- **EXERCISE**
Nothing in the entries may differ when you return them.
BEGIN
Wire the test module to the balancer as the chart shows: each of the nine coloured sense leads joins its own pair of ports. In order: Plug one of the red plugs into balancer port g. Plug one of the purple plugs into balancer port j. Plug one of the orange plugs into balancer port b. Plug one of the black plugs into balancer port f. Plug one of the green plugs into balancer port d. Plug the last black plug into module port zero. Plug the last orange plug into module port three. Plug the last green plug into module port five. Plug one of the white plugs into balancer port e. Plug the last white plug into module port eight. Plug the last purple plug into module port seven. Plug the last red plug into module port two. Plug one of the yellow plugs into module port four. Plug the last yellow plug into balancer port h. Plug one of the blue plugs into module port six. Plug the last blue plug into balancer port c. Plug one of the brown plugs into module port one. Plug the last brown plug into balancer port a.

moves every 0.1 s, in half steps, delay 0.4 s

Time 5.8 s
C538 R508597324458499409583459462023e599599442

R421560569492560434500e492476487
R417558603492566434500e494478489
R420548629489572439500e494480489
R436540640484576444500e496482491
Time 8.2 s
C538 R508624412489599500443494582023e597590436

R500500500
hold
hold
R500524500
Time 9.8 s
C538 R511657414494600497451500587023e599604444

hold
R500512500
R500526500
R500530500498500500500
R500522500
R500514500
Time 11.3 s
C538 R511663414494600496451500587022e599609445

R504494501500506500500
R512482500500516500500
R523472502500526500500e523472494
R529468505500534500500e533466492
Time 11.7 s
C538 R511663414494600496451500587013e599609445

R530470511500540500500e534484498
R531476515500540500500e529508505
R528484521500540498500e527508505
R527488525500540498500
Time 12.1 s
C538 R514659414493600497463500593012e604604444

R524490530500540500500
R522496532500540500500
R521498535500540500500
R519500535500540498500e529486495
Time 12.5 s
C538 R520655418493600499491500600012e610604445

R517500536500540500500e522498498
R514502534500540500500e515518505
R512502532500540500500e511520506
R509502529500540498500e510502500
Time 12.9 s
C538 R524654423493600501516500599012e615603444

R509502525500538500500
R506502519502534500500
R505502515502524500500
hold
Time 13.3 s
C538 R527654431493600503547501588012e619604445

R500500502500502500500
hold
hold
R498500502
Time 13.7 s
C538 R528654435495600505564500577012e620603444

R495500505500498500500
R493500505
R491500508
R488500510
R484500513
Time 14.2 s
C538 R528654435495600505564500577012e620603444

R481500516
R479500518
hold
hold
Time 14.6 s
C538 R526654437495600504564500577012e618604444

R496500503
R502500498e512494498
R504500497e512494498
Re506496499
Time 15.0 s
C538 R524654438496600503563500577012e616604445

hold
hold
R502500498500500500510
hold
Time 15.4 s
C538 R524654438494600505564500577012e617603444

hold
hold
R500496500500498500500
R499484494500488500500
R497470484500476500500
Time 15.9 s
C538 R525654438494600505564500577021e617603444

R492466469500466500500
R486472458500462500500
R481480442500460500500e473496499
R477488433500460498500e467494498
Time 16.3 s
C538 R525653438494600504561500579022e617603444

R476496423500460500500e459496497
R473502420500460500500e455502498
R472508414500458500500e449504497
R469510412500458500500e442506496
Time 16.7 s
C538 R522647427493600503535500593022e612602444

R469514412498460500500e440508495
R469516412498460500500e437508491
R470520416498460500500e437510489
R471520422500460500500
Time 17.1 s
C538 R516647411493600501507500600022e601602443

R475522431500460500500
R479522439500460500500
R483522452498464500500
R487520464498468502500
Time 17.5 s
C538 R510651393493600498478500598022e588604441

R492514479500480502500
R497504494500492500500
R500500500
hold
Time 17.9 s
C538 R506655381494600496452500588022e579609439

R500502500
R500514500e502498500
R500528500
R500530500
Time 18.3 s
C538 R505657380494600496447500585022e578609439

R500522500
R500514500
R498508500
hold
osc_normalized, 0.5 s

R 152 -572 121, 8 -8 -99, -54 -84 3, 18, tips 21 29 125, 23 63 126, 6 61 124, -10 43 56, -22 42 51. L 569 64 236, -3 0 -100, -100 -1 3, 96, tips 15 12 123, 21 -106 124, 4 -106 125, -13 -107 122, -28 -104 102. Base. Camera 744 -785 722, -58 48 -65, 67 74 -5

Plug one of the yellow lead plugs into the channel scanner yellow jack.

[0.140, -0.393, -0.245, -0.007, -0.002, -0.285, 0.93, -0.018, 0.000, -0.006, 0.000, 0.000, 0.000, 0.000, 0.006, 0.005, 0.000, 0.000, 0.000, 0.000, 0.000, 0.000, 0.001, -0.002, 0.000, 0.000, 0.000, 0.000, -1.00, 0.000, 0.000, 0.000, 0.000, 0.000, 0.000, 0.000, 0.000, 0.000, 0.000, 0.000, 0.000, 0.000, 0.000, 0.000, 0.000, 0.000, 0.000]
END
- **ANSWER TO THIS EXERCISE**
Wire the test module to the balancer as the chart shows: each of the nine coloured sense leads joins its own pair of ports. In order: Plug one of the red plugs into balancer port g. Plug one of the purple plugs into balancer port j. Plug one of the orange plugs into balancer port b. Plug one of the black plugs into balancer port f. Plug one of the green plugs into balancer port d. Plug the last black plug into module port zero. Plug the last orange plug into module port three. Plug the last green plug into module port five. Plug one of the white plugs into balancer port e. Plug the last white plug into module port eight. Plug the last purple plug into module port seven. Plug the last red plug into module port two. Plug one of the yellow plugs into module port four. Plug the last yellow plug into balancer port h. Plug one of the blue plugs into module port six. Plug the last blue plug into balancer port c. Plug one of the brown plugs into module port one. Plug the last brown plug into balancer port a.

moves every 0.1 s, in half steps, delay 0.4 s

Time 5.8 s
C538 R508597324458499409583459462023e599599442

R421560569492560434500e492476487
R417558603492566434500e494478489
R420548629489572439500e494480489
R436540640484576444500e496482491
Time 8.2 s
C538 R508624412489599500443494582023e597590436

R500500500
hold
hold
R500524500
Time 9.8 s
C538 R511657414494600497451500587023e599604444

hold
R500512500
R500526500
R500530500498500500500
R500522500
R500514500
Time 11.3 s
C538 R511663414494600496451500587022e599609445

R504494501500506500500
R512482500500516500500
R523472502500526500500e523472494
R529468505500534500500e533466492
Time 11.7 s
C538 R511663414494600496451500587013e599609445

R530470511500540500500e534484498
R531476515500540500500e529508505
R528484521500540498500e527508505
R527488525500540498500
Time 12.1 s
C538 R514659414493600497463500593012e604604444

R524490530500540500500
R522496532500540500500
R521498535500540500500
R519500535500540498500e529486495
Time 12.5 s
C538 R520655418493600499491500600012e610604445

R517500536500540500500e522498498
R514502534500540500500e515518505
R512502532500540500500e511520506
R509502529500540498500e510502500
Time 12.9 s
C538 R524654423493600501516500599012e615603444

R509502525500538500500
R506502519502534500500
R505502515502524500500
hold
Time 13.3 s
C538 R527654431493600503547501588012e619604445

R500500502500502500500
hold
hold
R498500502
Time 13.7 s
C538 R528654435495600505564500577012e620603444

R495500505500498500500
R493500505
R491500508
R488500510
R484500513
Time 14.2 s
C538 R528654435495600505564500577012e620603444

R481500516
R479500518
hold
hold
Time 14.6 s
C538 R526654437495600504564500577012e618604444

R496500503
R502500498e512494498
R504500497e512494498
Re506496499
Time 15.0 s
C538 R524654438496600503563500577012e616604445

hold
hold
R502500498500500500510
hold
Time 15.4 s
C538 R524654438494600505564500577012e617603444

hold
hold
R500496500500498500500
R499484494500488500500
R497470484500476500500
Time 15.9 s
C538 R525654438494600505564500577021e617603444

R492466469500466500500
R486472458500462500500
R481480442500460500500e473496499
R477488433500460498500e467494498
Time 16.3 s
C538 R525653438494600504561500579022e617603444

R476496423500460500500e459496497
R473502420500460500500e455502498
R472508414500458500500e449504497
R469510412500458500500e442506496
Time 16.7 s
C538 R522647427493600503535500593022e612602444

R469514412498460500500e440508495
R469516412498460500500e437508491
R470520416498460500500e437510489
R471520422500460500500
Time 17.1 s
C538 R516647411493600501507500600022e601602443

R475522431500460500500
R479522439500460500500
R483522452498464500500
R487520464498468502500
Time 17.5 s
C538 R510651393493600498478500598022e588604441

R492514479500480502500
R497504494500492500500
R500500500
hold
Time 17.9 s
C538 R506655381494600496452500588022e579609439

R500502500
R500514500e502498500
R500528500
R500530500
Time 18.3 s
C538 R505657380494600496447500585022e578609439

R500522500
R500514500
R498508500
hold
osc_normalized, 0.5 s

R 152 -572 121, 8 -8 -99, -54 -84 3, 18, tips 21 29 125, 23 63 126, 6 61 124, -10 43 56, -22 42 51. L 569 64 236, -3 0 -100, -100 -1 3, 96, tips 15 12 123, 21 -106 124, 4 -106 125, -13 -107 122, -28 -104 102. Base. Camera 744 -785 722, -58 48 -65, 67 74 -5

Plug one of the yellow lead plugs into the channel scanner yellow jack.

[0.140, -0.393, -0.245, -0.007, -0.002, -0.285, 0.93, -0.018, 0.000, -0.006, 0.000, 0.000, 0.000, 0.000, 0.006, 0.005, 0.000, 0.000, 0.000, 0.000, 0.000, 0.000, 0.001, -0.002, 0.000, 0.000, 0.000, 0.000, -1.00, 0.000, 0.000, 0.000, 0.000, 0.000, 0.000, 0.000, 0.000, 0.000, 0.000, 0.000, 0.000, 0.000, 0.000, 0.000, 0.000, 0.000, 0.000]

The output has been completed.